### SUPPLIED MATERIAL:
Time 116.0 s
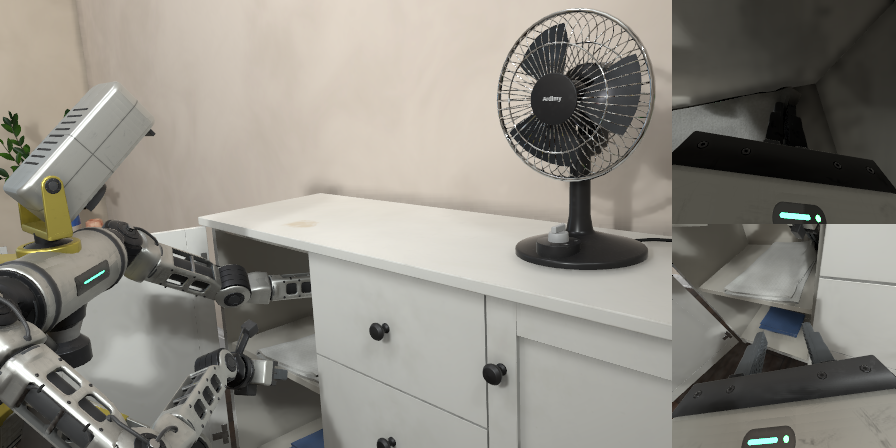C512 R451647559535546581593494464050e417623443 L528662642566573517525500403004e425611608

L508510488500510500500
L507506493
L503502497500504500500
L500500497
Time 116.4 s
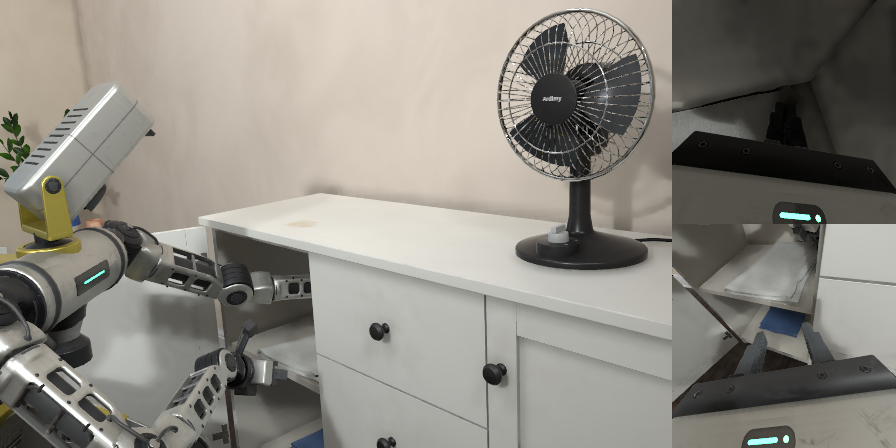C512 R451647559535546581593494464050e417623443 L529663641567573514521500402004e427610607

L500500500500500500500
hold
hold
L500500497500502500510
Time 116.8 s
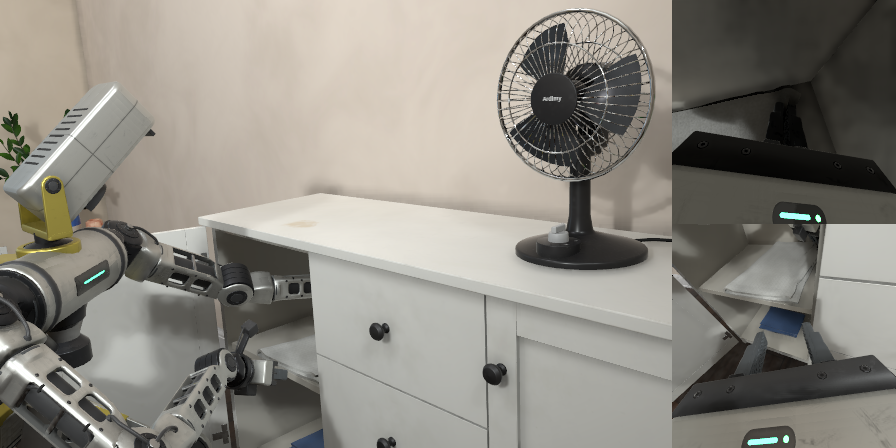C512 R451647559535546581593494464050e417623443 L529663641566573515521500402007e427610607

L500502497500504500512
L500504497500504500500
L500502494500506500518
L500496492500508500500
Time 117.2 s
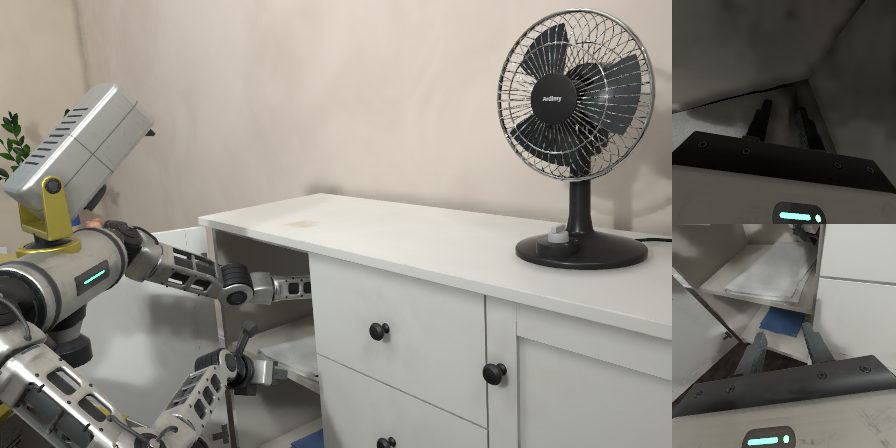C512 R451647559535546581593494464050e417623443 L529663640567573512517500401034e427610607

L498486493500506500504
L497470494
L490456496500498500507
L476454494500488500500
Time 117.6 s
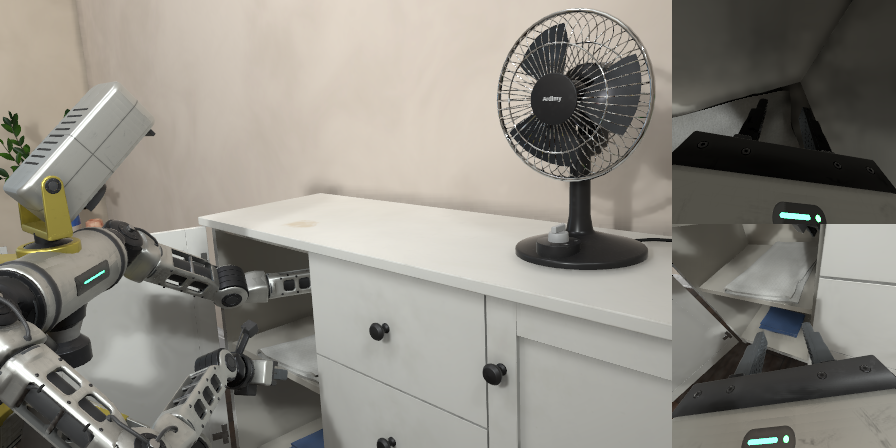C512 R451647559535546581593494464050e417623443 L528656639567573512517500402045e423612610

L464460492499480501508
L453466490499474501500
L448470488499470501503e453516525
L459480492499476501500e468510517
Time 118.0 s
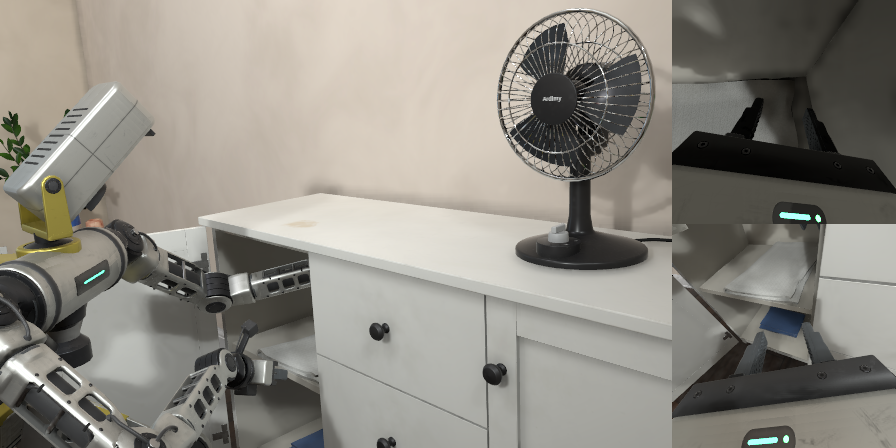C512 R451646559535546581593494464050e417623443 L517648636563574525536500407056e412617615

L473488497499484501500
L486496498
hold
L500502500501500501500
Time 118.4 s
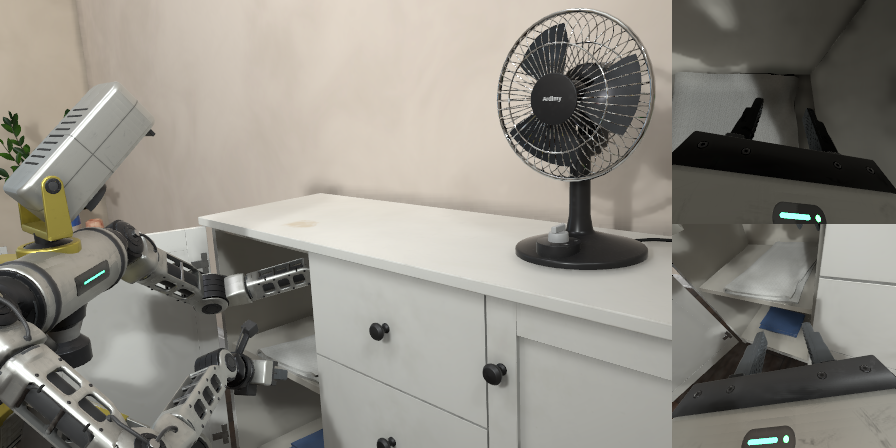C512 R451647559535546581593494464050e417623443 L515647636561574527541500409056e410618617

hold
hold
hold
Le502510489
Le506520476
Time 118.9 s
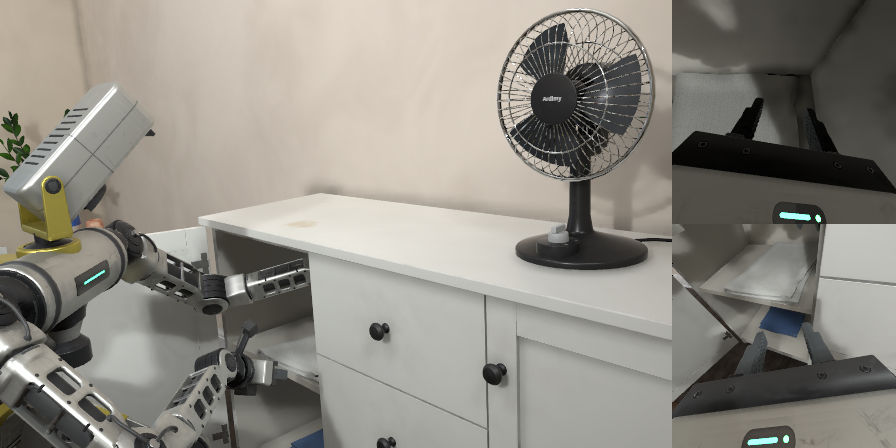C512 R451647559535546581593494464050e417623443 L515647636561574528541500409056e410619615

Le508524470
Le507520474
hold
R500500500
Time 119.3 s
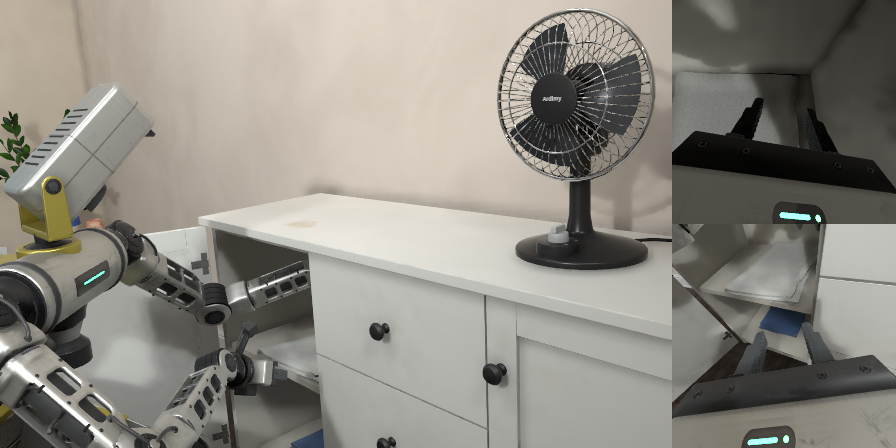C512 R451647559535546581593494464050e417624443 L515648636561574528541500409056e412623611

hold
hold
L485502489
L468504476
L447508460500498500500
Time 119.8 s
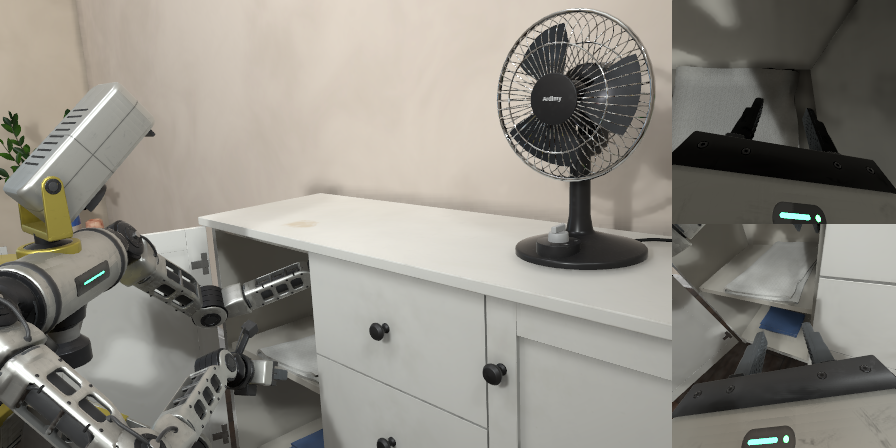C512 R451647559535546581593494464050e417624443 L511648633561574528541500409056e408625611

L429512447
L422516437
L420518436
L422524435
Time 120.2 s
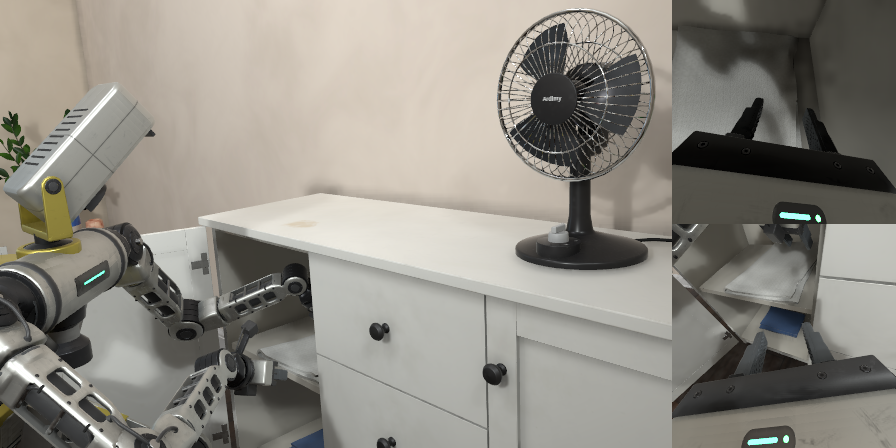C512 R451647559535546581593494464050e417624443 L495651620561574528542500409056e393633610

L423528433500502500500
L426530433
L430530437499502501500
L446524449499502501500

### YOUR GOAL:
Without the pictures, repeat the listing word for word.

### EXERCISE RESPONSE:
Time 116.0 s
C512 R451647559535546581593494464050e417623443 L528662642566573517525500403004e425611608

L508510488500510500500
L507506493
L503502497500504500500
L500500497
Time 116.4 s
C512 R451647559535546581593494464050e417623443 L529663641567573514521500402004e427610607

L500500500500500500500
hold
hold
L500500497500502500510
Time 116.8 s
C512 R451647559535546581593494464050e417623443 L529663641566573515521500402007e427610607

L500502497500504500512
L500504497500504500500
L500502494500506500518
L500496492500508500500
Time 117.2 s
C512 R451647559535546581593494464050e417623443 L529663640567573512517500401034e427610607

L498486493500506500504
L497470494
L490456496500498500507
L476454494500488500500
Time 117.6 s
C512 R451647559535546581593494464050e417623443 L528656639567573512517500402045e423612610

L464460492499480501508
L453466490499474501500
L448470488499470501503e453516525
L459480492499476501500e468510517
Time 118.0 s
C512 R451646559535546581593494464050e417623443 L517648636563574525536500407056e412617615

L473488497499484501500
L486496498
hold
L500502500501500501500
Time 118.4 s
C512 R451647559535546581593494464050e417623443 L515647636561574527541500409056e410618617

hold
hold
hold
Le502510489
Le506520476
Time 118.9 s
C512 R451647559535546581593494464050e417623443 L515647636561574528541500409056e410619615

Le508524470
Le507520474
hold
R500500500
Time 119.3 s
C512 R451647559535546581593494464050e417624443 L515648636561574528541500409056e412623611

hold
hold
L485502489
L468504476
L447508460500498500500
Time 119.8 s
C512 R451647559535546581593494464050e417624443 L511648633561574528541500409056e408625611

L429512447
L422516437
L420518436
L422524435
Time 120.2 s
C512 R451647559535546581593494464050e417624443 L495651620561574528542500409056e393633610

L423528433500502500500
L426530433
L430530437499502501500
L446524449499502501500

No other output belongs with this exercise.